Leonard Shlain, MD

Leonard is Chairman of Laparoscopic surgery at California Pacific Medical Center and Professor of Surgery at UCSF. He is also the author of two critically acclaimed books. Art and Physics: Parallel Visions in Space, Time and Light is presently used as a textbook in many art schools and universities. His recent work, Alphabet
versus the Goddess: The Conflict Between Word and Image was on the national bestseller list.

Leonard has won several literary awards for his visionary work and holds several patents on innovative surgical devices.

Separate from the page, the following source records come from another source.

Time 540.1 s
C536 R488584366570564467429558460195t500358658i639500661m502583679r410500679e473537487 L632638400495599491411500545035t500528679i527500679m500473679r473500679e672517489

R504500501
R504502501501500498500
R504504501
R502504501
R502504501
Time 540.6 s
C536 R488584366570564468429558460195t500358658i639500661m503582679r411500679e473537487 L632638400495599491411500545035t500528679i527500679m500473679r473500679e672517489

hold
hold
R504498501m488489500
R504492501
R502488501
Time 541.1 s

Sex, Time and Power: How Women’s Sexuality Shaped Human Evolution explores the reasons why Homo Sapien evolved so far away from other animals in several key attributes.

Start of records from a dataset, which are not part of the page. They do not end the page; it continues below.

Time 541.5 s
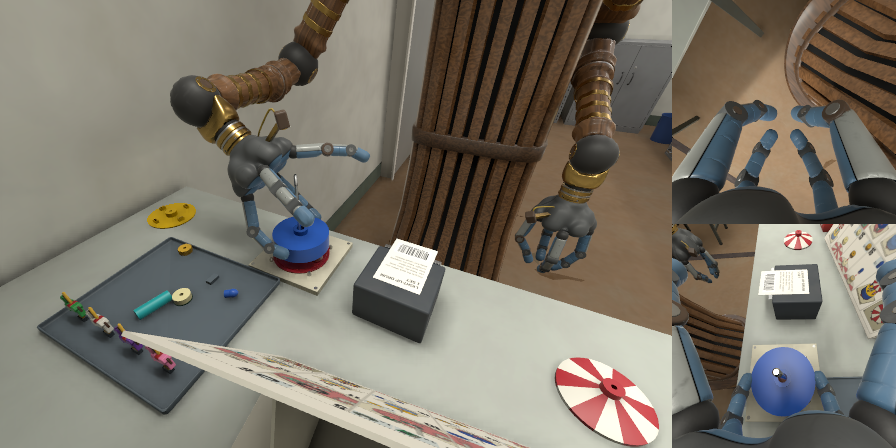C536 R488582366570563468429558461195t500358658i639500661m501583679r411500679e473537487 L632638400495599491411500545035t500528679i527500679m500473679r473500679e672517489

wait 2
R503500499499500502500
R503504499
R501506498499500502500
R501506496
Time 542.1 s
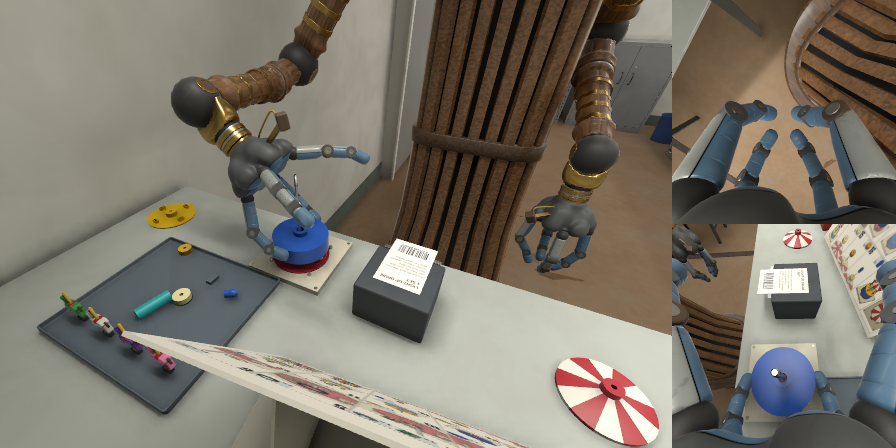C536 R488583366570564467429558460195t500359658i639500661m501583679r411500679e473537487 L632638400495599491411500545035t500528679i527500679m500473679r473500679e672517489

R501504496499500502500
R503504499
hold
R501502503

To discover more about Leonard Shlain, visit his latest website at http://www.sextimeandpower.com/b_main.html

Keynote: Sex, Time and Power — How Women’s Sexuality Shaped Human Evolution
Why did humans diverge so far from the reproductive life cycles of the other three million sexually reproducing species, especially the female? Life threatening childbirth, florid menses, early menopause, cryptic ovulation, year round sexual receptivity, fulsome orgasms, menstrual harmony among women, and entrainment with the moon are all reproductive features that distinguish women from nonhuman females. Dr. Shlain will place these features (and many more) within the context of evolutionary theory and explain why they were an incontestable plus propelling the human species far ahead of the others.
You will learn how human mating evolved, understand the function of menses in humans, the roots of patriarchy, and the source of misogyny.
Workshop: Art, Sex and Physics: The Zeitgeist Flip-flop from Masculine to Feminine
Both art and science are social constructs arising out of the creative impulses of the men and women alive in any particular historical period. The zeitgeist of an age profoundly affects both endeavors. In this image filled presentation, Leonard explores the relationship between the scientific ideas of a time and how they relate to gender. From the extraordinary virile scientific ideas of early Greek science to the cog and gear majestic clockworks of the Renaissance, a masculine mechanical concept of reality reigned supreme.

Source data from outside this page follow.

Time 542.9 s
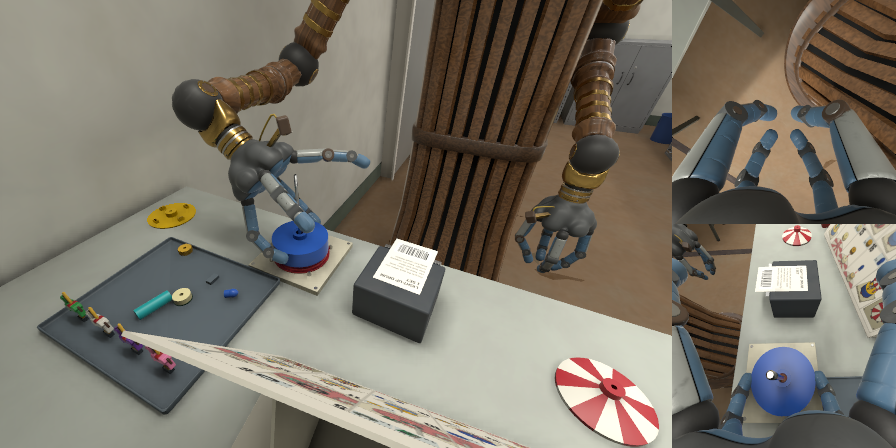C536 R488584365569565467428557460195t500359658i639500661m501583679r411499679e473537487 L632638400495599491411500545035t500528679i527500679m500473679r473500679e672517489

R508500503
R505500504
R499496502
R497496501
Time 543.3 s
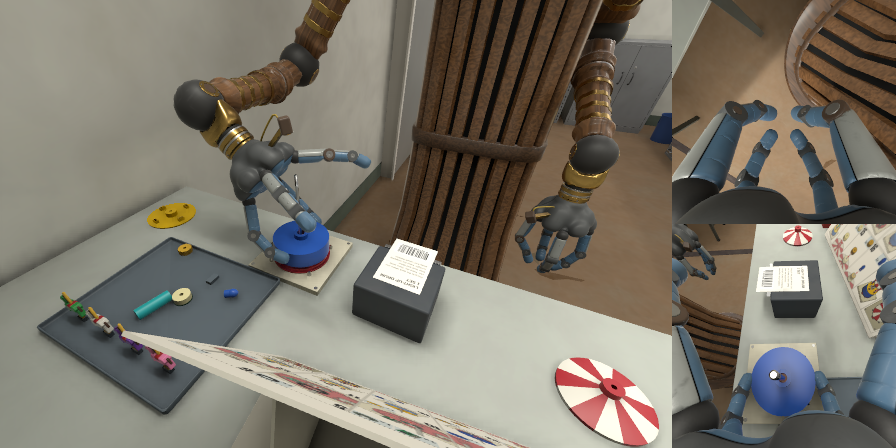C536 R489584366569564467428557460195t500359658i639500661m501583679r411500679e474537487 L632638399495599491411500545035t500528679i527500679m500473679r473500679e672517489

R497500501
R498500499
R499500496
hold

Beginning with the discovery of electromagnetism in the early nineteenth century and continuing through relativity, quantum, chaos, and superstring theories in the twentieth, scientists made discoveries that increasingly required a feminine, holistic approach. Throughout all these periods, visionary artists using image and metaphor created works of art that anticipated the changes that were to come in physics before the physicist expressed these paradigm shifts using number and equations. These revolutions in both art and science profoundly affected the relationship between ordinary men and women.

Objectives:
1) Participants will be able to identify the meaning of the concept of a Zeitgeist: a paradigm shift that occurs across the spectrum of culture affecting arts, politics, and science of the times.
2) Participants will understand and be able to list three examples of how the artist serves in the words of Ezra Pound, the function of “the antennae of the race.” The visionary artist being the first to anticipate a new way to see the world.
3) Participants will be able to list at least three connections between the metaphors used in modern physics and their impact on gender relations.
4) Participants will gain an understanding of the metaphors of art, science, and sexuality.